Task 1 Wow, those are some weird results. It might make some sense to look at the actual text itself. In the line below, write a line of code that pulls out the first 500 words of the text and shows them to you (hint: the text object is simply a list of strings).


In [2]:
" ".join(text6[:500])


Out[2]:
"SCENE 1 : [ wind ] [ clop clop clop ] KING ARTHUR : Whoa there ! [ clop clop clop ] SOLDIER # 1 : Halt ! Who goes there ? ARTHUR : It is I , Arthur , son of Uther Pendragon , from the castle of Camelot . King of the Britons , defeator of the Saxons , sovereign of all England ! SOLDIER # 1 : Pull the other one ! ARTHUR : I am , ... and this is my trusty servant Patsy . We have ridden the length and breadth of the land in search of knights who will join me in my court at Camelot . I must speak with your lord and master . SOLDIER # 1 : What ? Ridden on a horse ? ARTHUR : Yes ! SOLDIER # 1 : You ' re using coconuts ! ARTHUR : What ? SOLDIER # 1 : You ' ve got two empty halves of coconut and you ' re bangin ' ' em together . ARTHUR : So ? We have ridden since the snows of winter covered this land , through the kingdom of Mercea , through -- SOLDIER # 1 : Where ' d you get the coconuts ? ARTHUR : We found them . SOLDIER # 1 : Found them ? In Mercea ? The coconut ' s tropical ! ARTHUR : What do you mean ? SOLDIER # 1 : Well , this is a temperate zone . ARTHUR : The swallow may fly south with the sun or the house martin or the plover may seek warmer climes in winter , yet these are not strangers to our land ? SOLDIER # 1 : Are you suggesting coconuts migrate ? ARTHUR : Not at all . They could be carried . SOLDIER # 1 : What ? A swallow carrying a coconut ? ARTHUR : It could grip it by the husk ! SOLDIER # 1 : It ' s not a question of where he grips it ! It ' s a simple question of weight ratios ! A five ounce bird could not carry a one pound coconut . ARTHUR : Well , it doesn ' t matter . Will you go and tell your master that Arthur from the Court of Camelot is here . SOLDIER # 1 : Listen . In order to maintain air - speed velocity , a swallow needs to beat its wings forty - three times every second , right ? ARTHUR : Please ! SOLDIER # 1 : Am I right ? ARTHUR : I ' m not interested ! SOLDIER # 2 : It could be carried by an African swallow ! SOLDIER # 1 : Oh , yeah , an African swallow maybe , but not a European swallow . That ' s my point . SOLDIER # 2 : Oh , yeah , I agree with that . ARTHUR : Will you ask your"

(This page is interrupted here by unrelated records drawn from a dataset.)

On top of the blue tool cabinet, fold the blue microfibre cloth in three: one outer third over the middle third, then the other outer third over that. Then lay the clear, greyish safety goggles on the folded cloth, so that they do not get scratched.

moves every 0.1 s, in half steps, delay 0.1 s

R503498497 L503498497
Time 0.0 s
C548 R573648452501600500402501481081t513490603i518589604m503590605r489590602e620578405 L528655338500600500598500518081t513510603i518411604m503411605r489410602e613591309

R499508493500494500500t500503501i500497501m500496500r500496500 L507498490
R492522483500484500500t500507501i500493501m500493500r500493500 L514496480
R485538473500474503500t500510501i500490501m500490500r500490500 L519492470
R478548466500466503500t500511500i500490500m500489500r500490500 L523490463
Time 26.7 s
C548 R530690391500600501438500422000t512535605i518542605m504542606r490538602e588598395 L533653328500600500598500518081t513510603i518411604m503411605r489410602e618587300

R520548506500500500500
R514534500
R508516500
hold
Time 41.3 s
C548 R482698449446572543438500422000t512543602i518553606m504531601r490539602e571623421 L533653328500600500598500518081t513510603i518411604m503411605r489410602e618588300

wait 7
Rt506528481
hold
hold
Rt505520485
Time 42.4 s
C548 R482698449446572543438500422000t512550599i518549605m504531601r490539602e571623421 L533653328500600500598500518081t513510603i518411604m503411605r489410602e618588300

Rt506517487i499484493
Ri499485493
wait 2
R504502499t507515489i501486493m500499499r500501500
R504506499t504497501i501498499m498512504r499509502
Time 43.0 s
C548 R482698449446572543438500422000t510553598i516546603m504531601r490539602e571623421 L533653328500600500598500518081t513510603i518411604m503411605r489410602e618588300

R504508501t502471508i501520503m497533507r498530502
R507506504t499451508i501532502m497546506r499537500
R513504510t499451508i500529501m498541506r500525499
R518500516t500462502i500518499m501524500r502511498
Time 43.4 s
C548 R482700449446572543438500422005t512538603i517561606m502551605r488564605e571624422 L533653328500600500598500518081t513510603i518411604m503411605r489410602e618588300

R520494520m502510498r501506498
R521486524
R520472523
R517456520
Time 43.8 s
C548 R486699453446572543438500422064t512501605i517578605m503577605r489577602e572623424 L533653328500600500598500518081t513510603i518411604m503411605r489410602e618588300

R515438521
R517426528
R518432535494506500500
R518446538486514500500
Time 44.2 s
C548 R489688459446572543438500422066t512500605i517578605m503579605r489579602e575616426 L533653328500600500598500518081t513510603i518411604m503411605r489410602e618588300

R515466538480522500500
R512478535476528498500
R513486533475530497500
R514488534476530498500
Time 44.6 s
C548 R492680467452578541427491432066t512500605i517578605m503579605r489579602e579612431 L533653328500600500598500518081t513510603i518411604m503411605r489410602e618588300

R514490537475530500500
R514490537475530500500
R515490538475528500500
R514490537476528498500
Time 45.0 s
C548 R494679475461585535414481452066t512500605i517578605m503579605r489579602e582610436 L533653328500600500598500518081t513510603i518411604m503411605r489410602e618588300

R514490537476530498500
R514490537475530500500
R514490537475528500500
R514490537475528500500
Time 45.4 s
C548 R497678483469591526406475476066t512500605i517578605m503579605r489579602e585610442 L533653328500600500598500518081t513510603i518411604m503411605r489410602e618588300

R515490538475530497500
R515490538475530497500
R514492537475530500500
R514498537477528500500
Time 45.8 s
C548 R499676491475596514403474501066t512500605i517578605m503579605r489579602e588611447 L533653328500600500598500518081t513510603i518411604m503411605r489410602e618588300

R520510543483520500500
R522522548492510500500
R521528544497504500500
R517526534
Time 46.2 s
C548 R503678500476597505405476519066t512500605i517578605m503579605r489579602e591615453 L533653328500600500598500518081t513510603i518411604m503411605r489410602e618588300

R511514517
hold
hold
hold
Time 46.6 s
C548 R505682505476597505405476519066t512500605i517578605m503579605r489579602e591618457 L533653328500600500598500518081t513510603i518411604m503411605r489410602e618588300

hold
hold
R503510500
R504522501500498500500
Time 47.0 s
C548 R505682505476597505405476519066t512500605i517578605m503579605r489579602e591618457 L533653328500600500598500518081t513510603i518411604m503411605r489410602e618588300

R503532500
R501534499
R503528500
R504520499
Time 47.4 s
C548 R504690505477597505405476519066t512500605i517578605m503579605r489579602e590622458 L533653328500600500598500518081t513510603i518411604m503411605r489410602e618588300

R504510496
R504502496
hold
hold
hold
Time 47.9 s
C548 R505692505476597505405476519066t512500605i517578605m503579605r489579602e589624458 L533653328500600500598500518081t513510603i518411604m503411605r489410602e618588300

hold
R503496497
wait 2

Task 2 Now that you've looked at the text, what are two reasons for these strange results?

  • Answer 1: The text is a script, so a lot of the punctation is from script punctuation and scene description.
  • Answer 2: This also means that names are repeatedly entered in ALL CAPS.

Task 3 Address one of the problems by modifying the text of Monty Python and rerunning the frequency distribution calculation. In the box below write your code to modify the text:


In [3]:
#Create new text that removes the ALL CAPS names
#The check for length is to keep punctuation from being removed since ".".upper() == "."
new_text = [t for t in text6 if len(t) == 1 or t != t.upper()]

Task 4 In the box below, show the output after applying this version of the text to a FreqDist.


In [4]:
new_freq = FreqDist(new_text)
new_freq.items()[:50]


Out[4]:
[(':', 1197),
 ('.', 816),
 ('!', 801),
 (',', 731),
 ("'", 421),
 ('[', 319),
 (']', 312),
 ('the', 299),
 ('I', 255),
 ('?', 207),
 ('you', 204),
 ('a', 188),
 ('of', 158),
 ('to', 144),
 ('s', 141),
 ('and', 135),
 ('#', 127),
 ('Oh', 110),
 ('it', 107),
 ('is', 106),
 ('-', 88),
 ('in', 86),
 ('that', 84),
 ('t', 77),
 ('1', 76),
 ('No', 76),
 ('your', 75),
 ('not', 70),
 ('What', 65),
 ('we', 62),
 ('You', 61),
 ('We', 60),
 ('this', 59),
 ('no', 55),
 ('Well', 54),
 ('have', 53),
 ('Sir', 52),
 ('are', 52),
 ('A', 50),
 ('And', 50),
 ('Ni', 47),
 ('on', 47),
 ('He', 46),
 ('me', 46),
 ('boom', 45),
 ('be', 43),
 ('he', 43),
 ('2', 42),
 ('Yes', 42),
 ('ha', 42)]

Task 5 How if at all has the output changed? *Answer: The upper case names have been removed. This has made more room for very short words in the top 50.

Task 6 Following the example from the book, show a cumulative frequency plot for the words in Monty Python as newly computed, in the box below.


In [5]:
new_freq.plot(50 ,cumulative=True)


Task 7 In the box below, write a list comprehension that users the FreqDist you computed above to find all words in Monty Python that are longer than 5 characters long and occur at least 5 times (hint: the text shows how to do a variation of this).
Show the output sorted in alphabetical order.


In [6]:
long_words = [w[0] for w in new_freq.items() if len(w[0]) > 5 and w[1] >= 5]
long_words.sort()
long_words


Out[6]:
['Aaaaugh',
 'Arthur',
 'Bedevere',
 'Bridge',
 'Britons',
 'Camelot',
 'Castle',
 'Christ',
 'Concorde',
 'English',
 'Father',
 'French',
 'Galahad',
 'Knight',
 'Knights',
 'Launcelot',
 'Please',
 'afraid',
 'angels',
 'better',
 'carried',
 'castle',
 'chanting',
 'coconut',
 'course',
 'domine',
 'dramatic',
 'easily',
 'escape',
 'father',
 'forest',
 'giggle',
 'killed',
 'knight',
 'knights',
 'master',
 'mumble',
 'nothing',
 'people',
 'please',
 'questions',
 'rabbit',
 'really',
 'requiem',
 'sacred',
 'saying',
 'second',
 'shrubberies',
 'shrubbery',
 'simple',
 'singing',
 'spanking',
 'squeak',
 'swallow',
 'swallows',
 'taunting',
 'through']